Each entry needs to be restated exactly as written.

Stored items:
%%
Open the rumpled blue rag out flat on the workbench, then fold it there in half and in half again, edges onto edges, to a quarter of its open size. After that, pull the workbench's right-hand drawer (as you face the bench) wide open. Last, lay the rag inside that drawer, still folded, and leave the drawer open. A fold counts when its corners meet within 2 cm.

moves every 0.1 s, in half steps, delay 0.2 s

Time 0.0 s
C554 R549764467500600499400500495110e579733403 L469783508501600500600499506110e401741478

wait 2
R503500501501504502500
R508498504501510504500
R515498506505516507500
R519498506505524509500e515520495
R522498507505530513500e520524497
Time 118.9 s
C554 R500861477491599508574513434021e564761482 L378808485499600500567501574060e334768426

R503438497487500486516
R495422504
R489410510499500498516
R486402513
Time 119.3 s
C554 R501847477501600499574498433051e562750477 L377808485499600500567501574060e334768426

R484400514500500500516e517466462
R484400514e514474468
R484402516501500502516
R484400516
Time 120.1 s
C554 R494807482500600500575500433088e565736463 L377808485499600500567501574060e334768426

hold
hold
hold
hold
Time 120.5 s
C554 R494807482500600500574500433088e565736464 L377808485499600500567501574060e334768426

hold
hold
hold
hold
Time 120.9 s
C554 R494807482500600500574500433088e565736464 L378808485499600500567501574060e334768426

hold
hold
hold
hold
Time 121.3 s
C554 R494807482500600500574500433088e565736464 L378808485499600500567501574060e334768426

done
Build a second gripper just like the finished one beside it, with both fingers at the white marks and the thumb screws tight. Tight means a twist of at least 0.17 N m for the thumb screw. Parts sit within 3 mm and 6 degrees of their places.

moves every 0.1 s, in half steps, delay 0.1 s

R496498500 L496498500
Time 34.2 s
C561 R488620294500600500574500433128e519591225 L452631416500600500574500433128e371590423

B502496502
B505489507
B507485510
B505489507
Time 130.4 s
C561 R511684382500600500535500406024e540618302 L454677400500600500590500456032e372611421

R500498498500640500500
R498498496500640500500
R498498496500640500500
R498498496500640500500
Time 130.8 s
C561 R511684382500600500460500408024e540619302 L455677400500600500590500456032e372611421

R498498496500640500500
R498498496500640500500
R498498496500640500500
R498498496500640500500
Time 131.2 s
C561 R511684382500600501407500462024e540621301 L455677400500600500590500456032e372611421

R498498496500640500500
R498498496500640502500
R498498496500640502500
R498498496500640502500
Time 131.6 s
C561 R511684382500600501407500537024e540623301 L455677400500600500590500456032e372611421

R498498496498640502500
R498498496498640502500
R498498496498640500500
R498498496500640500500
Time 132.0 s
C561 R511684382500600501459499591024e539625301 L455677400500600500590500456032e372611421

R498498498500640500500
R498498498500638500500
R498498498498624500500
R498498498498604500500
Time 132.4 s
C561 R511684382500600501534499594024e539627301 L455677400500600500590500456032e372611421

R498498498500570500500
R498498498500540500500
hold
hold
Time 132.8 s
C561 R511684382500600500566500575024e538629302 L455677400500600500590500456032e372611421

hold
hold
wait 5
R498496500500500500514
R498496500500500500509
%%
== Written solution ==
Open the rumpled blue rag out flat on the workbench, then fold it there in half and in half again, edges onto edges, to a quarter of its open size. After that, pull the workbench's right-hand drawer (as you face the bench) wide open. Last, lay the rag inside that drawer, still folded, and leave the drawer open. A fold counts when its corners meet within 2 cm.

moves every 0.1 s, in half steps, delay 0.2 s

Time 0.0 s
C554 R549764467500600499400500495110e579733403 L469783508501600500600499506110e401741478

wait 2
R503500501501504502500
R508498504501510504500
R515498506505516507500
R519498506505524509500e515520495
R522498507505530513500e520524497
Time 118.9 s
C554 R500861477491599508574513434021e564761482 L378808485499600500567501574060e334768426

R503438497487500486516
R495422504
R489410510499500498516
R486402513
Time 119.3 s
C554 R501847477501600499574498433051e562750477 L377808485499600500567501574060e334768426

R484400514500500500516e517466462
R484400514e514474468
R484402516501500502516
R484400516
Time 120.1 s
C554 R494807482500600500575500433088e565736463 L377808485499600500567501574060e334768426

hold
hold
hold
hold
Time 120.5 s
C554 R494807482500600500574500433088e565736464 L377808485499600500567501574060e334768426

hold
hold
hold
hold
Time 120.9 s
C554 R494807482500600500574500433088e565736464 L378808485499600500567501574060e334768426

hold
hold
hold
hold
Time 121.3 s
C554 R494807482500600500574500433088e565736464 L378808485499600500567501574060e334768426

done
Build a second gripper just like the finished one beside it, with both fingers at the white marks and the thumb screws tight. Tight means a twist of at least 0.17 N m for the thumb screw. Parts sit within 3 mm and 6 degrees of their places.

moves every 0.1 s, in half steps, delay 0.1 s

R496498500 L496498500
Time 34.2 s
C561 R488620294500600500574500433128e519591225 L452631416500600500574500433128e371590423

B502496502
B505489507
B507485510
B505489507
Time 130.4 s
C561 R511684382500600500535500406024e540618302 L454677400500600500590500456032e372611421

R500498498500640500500
R498498496500640500500
R498498496500640500500
R498498496500640500500
Time 130.8 s
C561 R511684382500600500460500408024e540619302 L455677400500600500590500456032e372611421

R498498496500640500500
R498498496500640500500
R498498496500640500500
R498498496500640500500
Time 131.2 s
C561 R511684382500600501407500462024e540621301 L455677400500600500590500456032e372611421

R498498496500640500500
R498498496500640502500
R498498496500640502500
R498498496500640502500
Time 131.6 s
C561 R511684382500600501407500537024e540623301 L455677400500600500590500456032e372611421

R498498496498640502500
R498498496498640502500
R498498496498640500500
R498498496500640500500
Time 132.0 s
C561 R511684382500600501459499591024e539625301 L455677400500600500590500456032e372611421

R498498498500640500500
R498498498500638500500
R498498498498624500500
R498498498498604500500
Time 132.4 s
C561 R511684382500600501534499594024e539627301 L455677400500600500590500456032e372611421

R498498498500570500500
R498498498500540500500
hold
hold
Time 132.8 s
C561 R511684382500600500566500575024e538629302 L455677400500600500590500456032e372611421

hold
hold
wait 5
R498496500500500500514
R498496500500500500509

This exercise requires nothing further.